Melisa Napoles: And keep in mind that I told you, you were looking for bears. What if you didn’t know to look for bears? What if you didn’t know they were representative of something you cared about? Because you knew to look for the bears, this was a known known. You knew the bears were what you cared about, so now where are they? Let me count them. Had you not known you were looking for bears, this would have been a known unknown, “I don’t know what’s anomalous here, but I know something likely is. Let me look for similarities and dissimilarities to find it.” You may ask why we used bears here and not just a Where’s Waldo visual. Fancy Bear is a Russian cyber espionage group. They target government, military, and security organizations, so think NATO and the like, and they try to steal secrets, hence finding your Fancy Bears.

Melisa Napoles: And it’s easy to get overwhelmed with where to start with ML and cyber security or really ML in any practice, and you don’t have to be doing the most advanced things with ML to be getting incredible value. Go after, and what I often advise organizations, and the most successful ones, what I see them doing is going after what the industry likes to call low-hanging fruit. Go after the low complexity, high benefit use cases. What’s in the upper right hand quadrant here is representative of where I see organizations first implementing machine learning and where they’re very successful. When you see things like malware detection or intrusion detection, think about asking questions like, “Do I have employees visiting weird websites that have long complex URLs that are sort of unrecognizable and are not indicative of something normal? And if they are, how often do they do it? Are they doing it more than they normally do? And how do I even define what normal is? Is it no times and they’ve been there the first time? Is it more than five times?” Understanding what that normal is, is where machine learning is incorporating.

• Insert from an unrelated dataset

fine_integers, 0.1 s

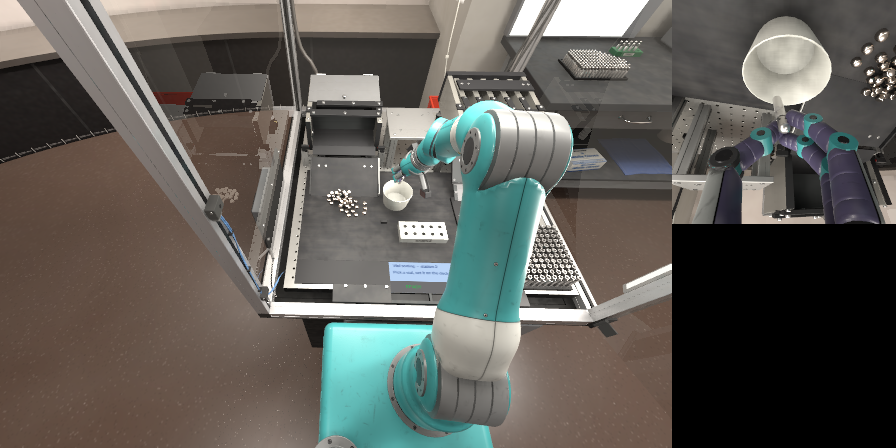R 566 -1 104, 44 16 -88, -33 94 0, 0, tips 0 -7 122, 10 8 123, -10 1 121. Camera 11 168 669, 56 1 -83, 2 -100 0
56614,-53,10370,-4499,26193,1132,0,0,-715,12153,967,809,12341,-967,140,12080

Melisa Napoles: When you see things like … We’ve got here, a variety of things, but even think about asking, “Do I have employees failing to log into their corporate-issued laptop more times than they normally do in a given period?” I’ll take myself in particular. I mean, I fail authentication on my laptop at least five times every single day for a solid week every time Splunk forces me to change my password. It’s just a habit. And with Splunk incorporating machine learning into cyber security practice, they should be able to ask, “Well, when is Melisa failing to authenticate on her laptop way more than she normally does?” So these are some things to think about.

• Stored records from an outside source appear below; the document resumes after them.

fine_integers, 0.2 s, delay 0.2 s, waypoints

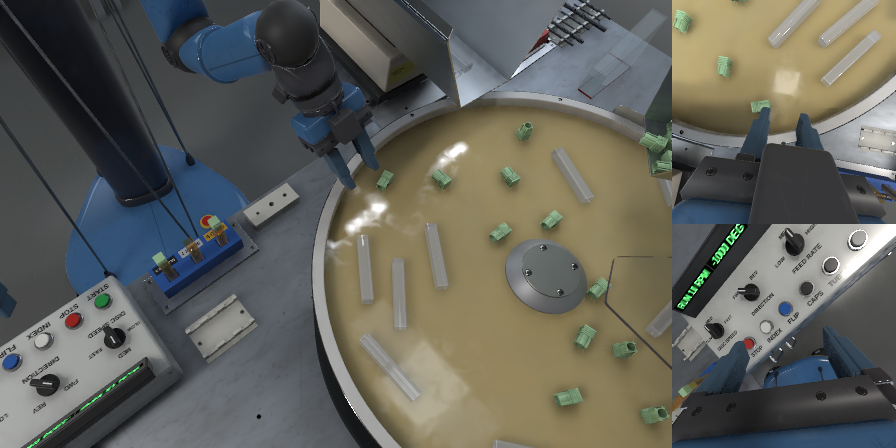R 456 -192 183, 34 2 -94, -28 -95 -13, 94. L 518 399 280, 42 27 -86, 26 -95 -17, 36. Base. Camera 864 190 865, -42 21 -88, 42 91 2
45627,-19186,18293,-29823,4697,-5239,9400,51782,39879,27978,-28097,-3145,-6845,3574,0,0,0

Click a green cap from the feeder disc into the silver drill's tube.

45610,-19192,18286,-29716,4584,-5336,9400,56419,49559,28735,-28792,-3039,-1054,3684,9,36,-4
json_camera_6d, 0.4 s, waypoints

Melisa Napoles: What’s working for organizations and where are they in their AI and ML journey besides what we’ve just talked about in that upper right hand quadrant? Most organizations get started on machine learning or anomaly detection in cyber security with static thresholds. Imagine for a moment that you’re part of a security organization and all that really means is your job is to protect the company from the bad guys and gals doing any variety of things. And you’re tasked with being able to answer, “When do I have employees failing to authenticate more times than they normally do, failing to log in more times than they normally do?” And the first way that organizations tend to answer this question is by saying, “Okay, well, let’s just set some static threshold in place.” In this case, in the visual I’ve got, it’s 100, so any data point where the failed logins are more than 100, I’m going to be notified. But how do I even know if 100 is the right number and if it’s the right number for every individual in my organization?

Melisa Napoles: Oftentimes, while that is an awesome way to start doing machine learning and cyber security in that particular one example, organizations will then often upgrade to incorporating statistics with standard deviation, so then being able to ask, “All right, well, instead of tell me when I’ve got employees failing to authenticate more than 100 times, tell me when I have employees failing to log in more than they normally would.” And so that’s what you see here.

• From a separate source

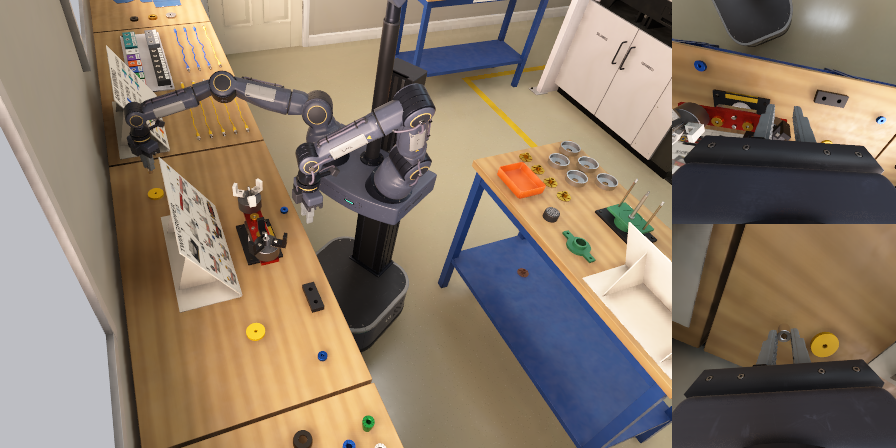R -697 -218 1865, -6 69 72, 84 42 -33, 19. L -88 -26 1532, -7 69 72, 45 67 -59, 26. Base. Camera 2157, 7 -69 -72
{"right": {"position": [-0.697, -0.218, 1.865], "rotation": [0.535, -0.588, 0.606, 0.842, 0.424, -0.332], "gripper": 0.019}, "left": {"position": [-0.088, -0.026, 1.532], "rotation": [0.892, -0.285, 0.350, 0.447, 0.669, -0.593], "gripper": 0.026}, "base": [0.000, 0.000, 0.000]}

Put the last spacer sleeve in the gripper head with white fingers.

Melisa Napoles: And so organizations will get here. They’ll live here for a while, but as they start to incorporate a larger volume of data, a larger variety of data, as they try to model this at the speed at which their data moves so that their models are not stale, they realize the three Vs, and the three Vs being volume, variety, and velocity, volume being more data means more history means more time to get to look back in those models, which is important for accounting for fluctuations in seasonality. What about your employee like me who fails to authenticate every six months when password refresh has happened? More variety of data, the more accurate your insights. And again, if your machine learning can move at the speed at which your data moves, you won’t have stale models, and that means you’ll be making more accurate decisions based on your insights.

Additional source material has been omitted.